![Le long d'une rue et son soleil oblique, on monte, on regarde Le long d'une rue et son soleil oblique, on monte, on regarde](https://terresdefemmes.blogs.com/.a/6a00d8345167db69e201156eaf3ae6970c-300wi)
Ph., G.AdC
L’IDENTITÉ OBSCURE
CHANT 9
On tourne, on vire, on a fermé les yeux sans savoir,
on se tient là au bord des choses, un peu en retrait,
comme le chêne ou la clôture, le jour posé
en équilibre, un instant, avant que tout bascule
sur la pente du soir, le chat qui passe en silence,
il ne dérange rien, on aimerait être un chat,
moustaches et pattes blanches sur le fil du présent,
quelque chose vibre, est-ce son passage ou l’éclat
brusque des couleurs, on cligne des yeux, on s’arrête,
sans savoir pourquoi on regarde sur la fenêtre
le même paysage, avec toute la beauté,
arbres et ciel sans images, qu’on ne sait pas saisir,
les doigts croient toucher la table, ils ne la touchent pas,
on écoute, on ne comprend toujours pas cet appel,
cette sorte d’impatience parfois minuscule,
toujours présente, même si c’est un jour de plus,
le même jour toujours, toujours différent, et l’air
qui bouge dans les feuilles, la lumière un peu grise
autour du tronc obscur qui semble ne pas bouger
mais qui bouge, imperceptiblement, au plus profond
de sa matière, on ne voit rien et pourtant il bouge
autant qu’herbe, nuages, corneilles, tout autour,
mais dans un temps trop lent pour qu’y entre le regard
et trop rapide pour l’attente de la montagne,
chacun son rythme, disait l’autre, puisque le monde
est un faisceau de rythmes croisés entrecroisés
jamais synchrones, celui de l’étoile et du sang,
du mur et du vent, du silex et de l’araignée,
rien ne vibre à l’unisson comme le croient les sens,
tout s’enfuit, tout diverge, se disperse, s’efface
dans l’apparente immobilité, le feu crépite
sous les arbres, on voit les flammes rouges, la fumée
qui penche avec le vent, on entend le bruit de l’eau,
celui des feuilles ou des pas qui ressemble à la pluie,
l’après-midi, on traverse le fleuve des corps
le long d’une rue et son soleil oblique, on monte, on regarde,
des marches, on les descend, on s’arrête,
le ciel est là, sur la fenêtre, mais c’est un autre,
les mains ne tiennent pas ce qu’elles portent, les doigts
lâchent toujours leur prise mais la chute est si lente
qu’on ne la remarque pas, ce qu’on cherche ressemble
à un peu d’air entré par la porte entrebâillée,
ou cette goutte de lumière au fond d’un regard
croisé très vite, comment comprendre que c’est ça,
on se retourne pour savoir, on suspend un geste,
trop tard, c’est pour une autre fois, pour jamais peut-être […]

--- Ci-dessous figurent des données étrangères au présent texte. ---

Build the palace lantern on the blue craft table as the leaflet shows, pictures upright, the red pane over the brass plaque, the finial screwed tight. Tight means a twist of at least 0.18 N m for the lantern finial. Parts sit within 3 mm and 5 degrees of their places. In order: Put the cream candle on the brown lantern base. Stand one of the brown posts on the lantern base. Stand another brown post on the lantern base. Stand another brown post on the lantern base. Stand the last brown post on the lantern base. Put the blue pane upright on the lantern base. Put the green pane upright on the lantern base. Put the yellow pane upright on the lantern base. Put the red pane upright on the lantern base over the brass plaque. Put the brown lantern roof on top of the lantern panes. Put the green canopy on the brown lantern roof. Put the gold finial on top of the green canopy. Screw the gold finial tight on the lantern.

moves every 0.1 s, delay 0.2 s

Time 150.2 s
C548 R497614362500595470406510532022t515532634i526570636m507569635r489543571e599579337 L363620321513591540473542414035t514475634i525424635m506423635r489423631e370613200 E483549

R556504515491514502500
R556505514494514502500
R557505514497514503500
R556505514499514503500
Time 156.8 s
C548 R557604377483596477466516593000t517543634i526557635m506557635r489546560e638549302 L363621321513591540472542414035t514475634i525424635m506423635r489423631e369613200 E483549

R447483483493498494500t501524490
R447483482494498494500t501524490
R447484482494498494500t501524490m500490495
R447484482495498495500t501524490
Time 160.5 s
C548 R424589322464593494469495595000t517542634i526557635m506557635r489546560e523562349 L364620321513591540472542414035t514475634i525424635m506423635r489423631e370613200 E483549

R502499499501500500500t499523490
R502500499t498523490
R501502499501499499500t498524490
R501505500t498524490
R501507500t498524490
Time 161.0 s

Jacques Ancet, L’Identité obscure, chant 9 (extrait) in Thauma, Revue de philosophie et poésie, n° 5, « La joie », La Compagnie des Argonautes, février 2009, page 64. Extrait de L’Identité obscure, Éditions Lettres vives, Collection Terre de Poésie, 20213 Castellare-di-Casinca, pp. 55-56-57.
Comme j'aime cette écriture et le mystère qu'elle approche... Comme le monde est bruissant pour ce poète et comme il saisit, puis laisse fuir, cet indicible qui enveloppe toute chose de sa coque de lumière. Comme il est bon de sentir que ça palpite partout... D'où vient ce tremblement, cette respiration paisible des pierres, de l'air, de la lumière... Parfois en regardant longuement une photo, en écoutant une musique (comme celles offertes aujourd'hui), en lisant ce poème, on a comme une bulle de joie qui monte en soi jusqu'à sourire à rien, à presque quelque chose, qui est là et rend la vie plus douce. J'ai vraiment envie d'explorer "la joie" de Jacques Ancet !
Rédigé par : Christiane | 01 avril 2009 à 08:44
Le prix Apollinaire 2009 vient d'être décerné à Jacques Ancet pour son recueil L'Identité obscure (Lettres Vives, Collection Terre de Poésie, janvier 2009).